I have long loved card games and have played a wide variety of them over the years. Some games are really good for large groups, not so much for small groups...such as I Doubt It, though I have seen probably a dozen names for this, most of them rather crude, perhaps referring to fecal matter. Great with a group, not so good with 2 people...
Cribbage, on the other hand, is an excellent 2 player game. It provides a fair amount of strategy yet there is enough luck involved that even the most incompetent player will occasionally win a game. I have had stretches where I had 5 consecutive hands of deadwood and no matter how I had played them the nobs did not help me. I have had other games where my toughest decision was choosing between throwing the J/5 in my crib and keeping the 7778 or being an idiot for 4 or 5 hands in a row. Still, overall there is enough strategy to allow the superior player to win 70-80% of the time.
500 Rummy is another very fun 2 player game. We typically dealt 11 cards and ruled you could not lay off on your opponent's scores until you had melded and to claim the discard pile you had to play the lowest card you were taking before you could take the others into your hand. I spent a lot of time playing this with an girlfriend in my younger days and have played a few times with Emily. This is a better strategy game as you have to consider what to discard and when, balancing your needs for keeping cards in your hand with their probable hands. If you have a good recall of the discard pile, by combining your knowledge of what they have taken with knowing what has been melded you often have a fairly specific knowledge of their hand. Woe betide the person who must choose between giving their opponent an Ace or a face card knowing either one will give your opponent a good scoring meld, but your own hand forces that discard. It is another game where skill plays heavily in the outcome.
At one point I played 2 handed Spades. Yes, there are rules for it...no, they are not as good as 3 or 4 handed. In fact, though this game is one that requires a great deal of skill as you strive to win the correct tricks to build your hand for the 13 counting tricks, it is not one of the best games. I did not like it much as, while there was a high skill factor, there was a low fun factor.
I have played Texas Hold 'Em heads up and find I do not care for it all that much. The nature of heads up means essentially every 2 cards are playable. As a result, too often it becomes "who is more willing to bluff" as there is really no effective means to consistently value where your hand stands in regard to your opponent. Good game multiple player, boring game once it gets down to about 4 players.
War is a classic but one I don't think all that highly of. It is the epitome of a skill-less game. As long as you can turn a card over and see which one is higher you have mastered the strategy. I am not a huge fan of games that revolve purely around luck.
Oddly, some of my favorite 2 player games I have not played in over 20 years. Way back when, in our house we were not allowed to have playing cards.
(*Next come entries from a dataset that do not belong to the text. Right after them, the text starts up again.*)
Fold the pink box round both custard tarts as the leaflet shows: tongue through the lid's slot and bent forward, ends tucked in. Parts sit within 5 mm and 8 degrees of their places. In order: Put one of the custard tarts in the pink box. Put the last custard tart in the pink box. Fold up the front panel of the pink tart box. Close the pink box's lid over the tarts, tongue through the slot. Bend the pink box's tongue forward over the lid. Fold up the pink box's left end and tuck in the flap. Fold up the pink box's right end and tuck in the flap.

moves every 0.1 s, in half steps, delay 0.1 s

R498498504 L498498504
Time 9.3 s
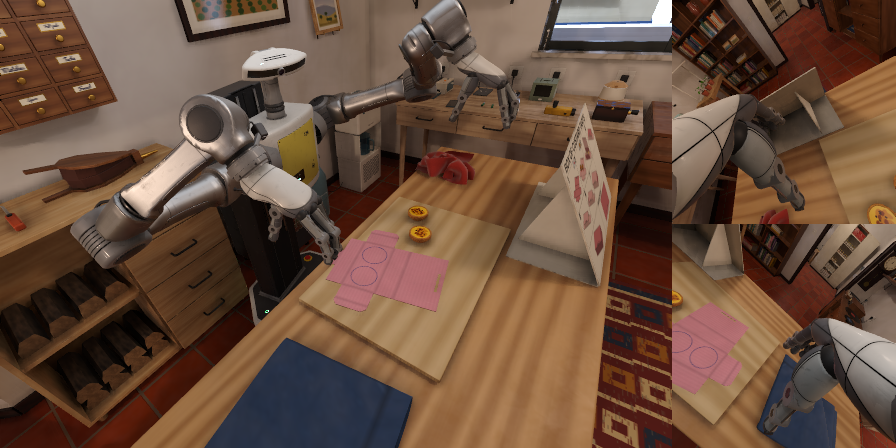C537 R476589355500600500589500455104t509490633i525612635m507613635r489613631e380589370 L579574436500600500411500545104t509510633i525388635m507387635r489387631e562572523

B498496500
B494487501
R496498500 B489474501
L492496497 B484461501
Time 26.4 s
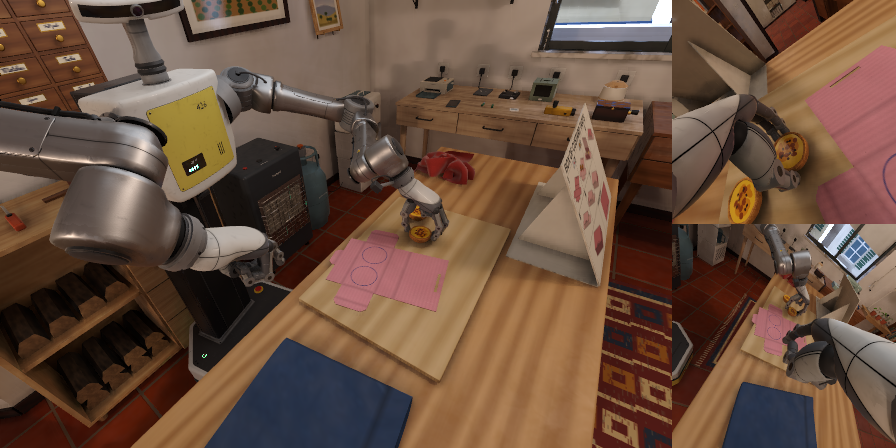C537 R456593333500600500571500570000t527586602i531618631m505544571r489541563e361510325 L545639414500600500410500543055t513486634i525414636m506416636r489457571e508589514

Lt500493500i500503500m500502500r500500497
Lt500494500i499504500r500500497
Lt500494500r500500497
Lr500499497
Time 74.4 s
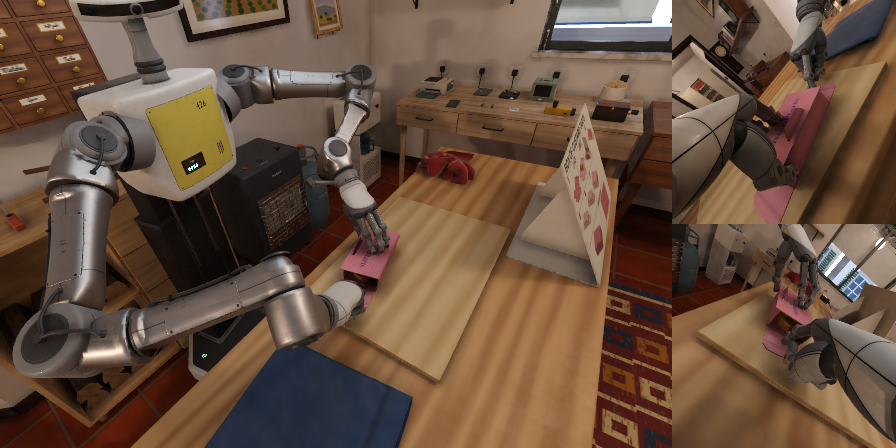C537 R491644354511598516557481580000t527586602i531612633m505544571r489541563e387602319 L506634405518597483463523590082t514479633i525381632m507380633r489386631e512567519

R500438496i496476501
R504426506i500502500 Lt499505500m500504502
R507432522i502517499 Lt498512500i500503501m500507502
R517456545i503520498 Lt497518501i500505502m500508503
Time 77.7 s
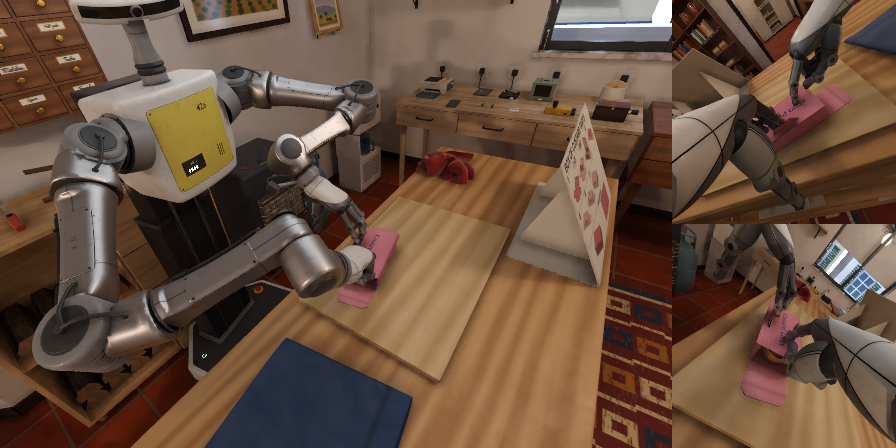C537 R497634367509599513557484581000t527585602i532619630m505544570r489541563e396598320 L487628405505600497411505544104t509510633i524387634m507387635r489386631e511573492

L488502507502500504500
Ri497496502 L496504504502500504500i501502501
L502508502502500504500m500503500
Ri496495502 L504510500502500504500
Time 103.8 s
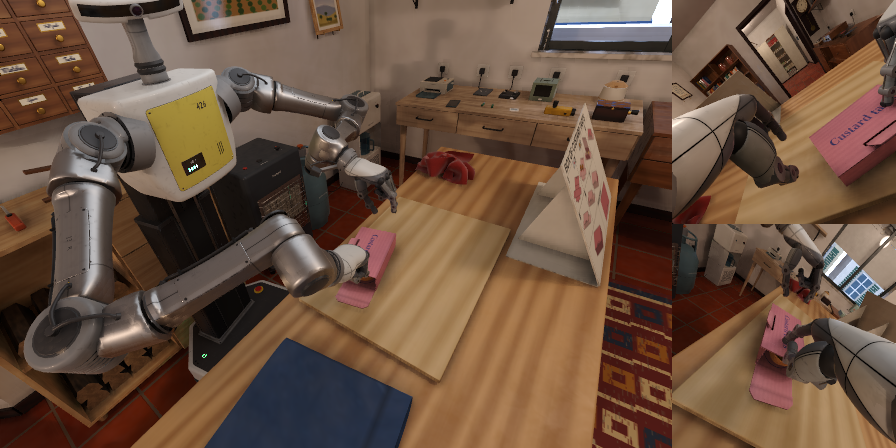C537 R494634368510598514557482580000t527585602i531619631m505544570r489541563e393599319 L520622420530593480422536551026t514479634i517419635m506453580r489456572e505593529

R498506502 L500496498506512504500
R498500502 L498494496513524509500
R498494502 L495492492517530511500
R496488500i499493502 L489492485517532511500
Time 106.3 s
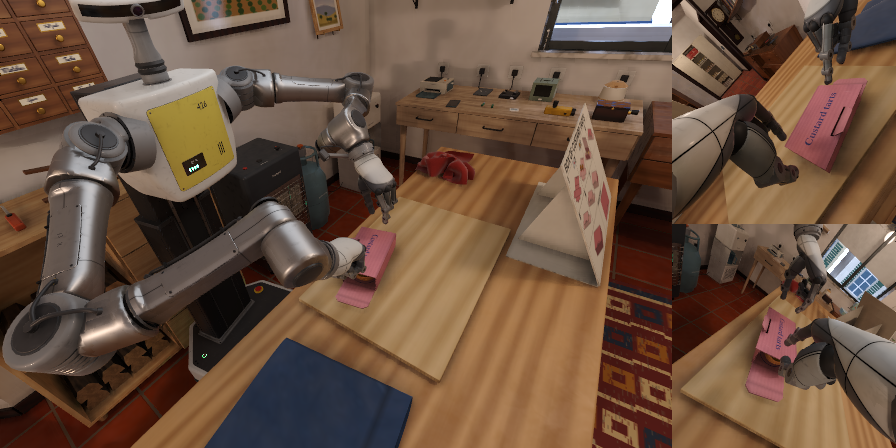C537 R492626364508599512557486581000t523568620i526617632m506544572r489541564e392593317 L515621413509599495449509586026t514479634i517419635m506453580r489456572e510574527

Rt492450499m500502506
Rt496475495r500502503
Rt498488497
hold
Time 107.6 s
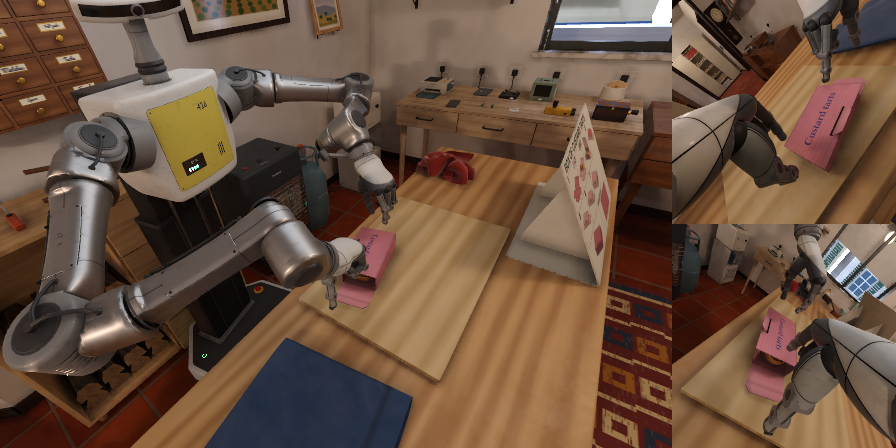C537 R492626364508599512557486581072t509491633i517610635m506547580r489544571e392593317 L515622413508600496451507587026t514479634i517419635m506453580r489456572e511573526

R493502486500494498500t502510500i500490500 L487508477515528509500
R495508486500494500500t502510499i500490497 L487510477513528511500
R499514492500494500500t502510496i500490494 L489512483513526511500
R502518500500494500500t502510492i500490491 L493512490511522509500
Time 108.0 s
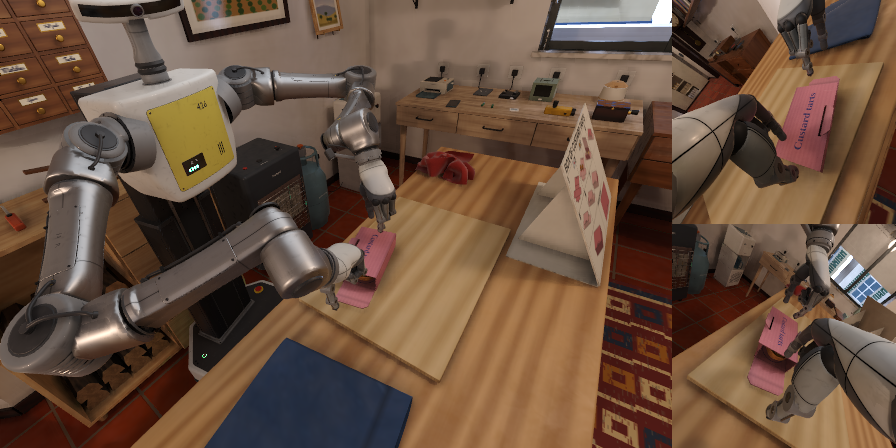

However, because they were not associated with tarot as regular playing cards long were, we could use the Rook cards invented by George Parker. There were two separate games from that set I absolutely adored; Tennessee Over the Top and Kentucky something or other. It is amazing I remember that much of the name because I seriously have not played them since before Mom died. In fact, Mom was the only person I recall ever playing either game against.
And as good as I have always been at games, at those she was better. I would estimate I have won 75% or better of the cribbage games I have played and probably better than 90% of the rummy games I have played. For a long time I had a score book that I kept all the scores of all the games and it was pretty crazy. I would sometimes go weeks without a loss even when playing 4 - 5 games or more a night when we were babysitting the Allen kids.
Yet when it came to the Rook games, Mom was the master. I lost 80 - 90% of those games. Oh, she was good. On the last hand, no matter how many points she needed...if I bid 70, she bid 80...she could coerce me into overbidding, but I seldom could set her. She had a fine tuned sense of how much to bid. If she ever overbid she would inevitably get the cards she needed to make her bid from the middle. Oh, she was good. Her ability to bid exactly the right amount...she seldom went under but just as seldom went over...was so superior to mine...I seldom hit my bid exactly and left a lot of points on the table that way...was the difference between our records.
But I loved that game. I miss it still. Someday I am going to purchase a deck, find a group of friends and play some Rook. It just might be the best 2 player game around. Or maybe I just remember it that way.